Yasmina "Nina" Bouraoui (Arabicنينا بو راوي, born 1967) is a French novelist and songwriter born in Rennes, Ille-et-Vilaine to an Algerian father from the town of Jijel and a French mother. She spent the first fourteen years of her life in Algiers, then Zürich and Abu Dhabi. She now lives in Paris.
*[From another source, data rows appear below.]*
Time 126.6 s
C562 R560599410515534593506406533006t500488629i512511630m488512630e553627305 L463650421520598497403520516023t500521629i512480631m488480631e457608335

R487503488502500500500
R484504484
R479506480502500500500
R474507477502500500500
Her novels are mostly written in the first person and, with the exception of Avant les hommes, have been said by the author to be works of "auto-fiction". This is even the case for Le Bal des Murènes, which, like Avant les hommes, has a male narrator. Since writing her first novel in 1991, Bouraoui has affirmed the influence of Marguerite Duras in her work, although the life narratives and works of many other artists are also to be found in her novels (and songs). This is particularly true of Mes Mauvaises Pensées which bears the imprint of Hervé Guibert, Annie Ernaux, David Lynch, Eileen Gray, and Violette Leduc amongst others. Questions of identity, desire, memory, writing, childhood and celebrity culture are some of the major themes of her work.

==Works==

- La Voyeuse interdite (1991, Prix du Livre Inter 1991), translated as Forbidden Vision (1999)
- Poing mort (1992)
- Le Bal des murènes (1996)
- L'Âge blessé (1998)
- Le Jour du séisme (1999)
- Garçon manqué (2000), translated as Tomboy (2007)
- La Vie heureuse (2002)
- Poupée Bella (2004)
- Mes mauvaises pensées (2005, Prix Renaudot)
- Avant les hommes (2007)
- Appelez-moi par mon prénom (2008)
- Nos baisers sont des adieux (2010)
- Sauvage (2011)
- Standard (2014)
- Beaux rivages (2016)
- Tous les hommes désirent naturellement savoir (2018)
- Otages (2020) Prix Anaïs Nin 2020
- Satisfaction (2022)
- Grand Seigneur (2024)

In 2007, she wrote two songs for Céline Dion titled "Immensité" and "Les paradis", set to music respectively by Jacques Veneruso and Gildas Arzel. These songs were featured on Céline Dion's album, D'elles, which came out on 21 May 2007.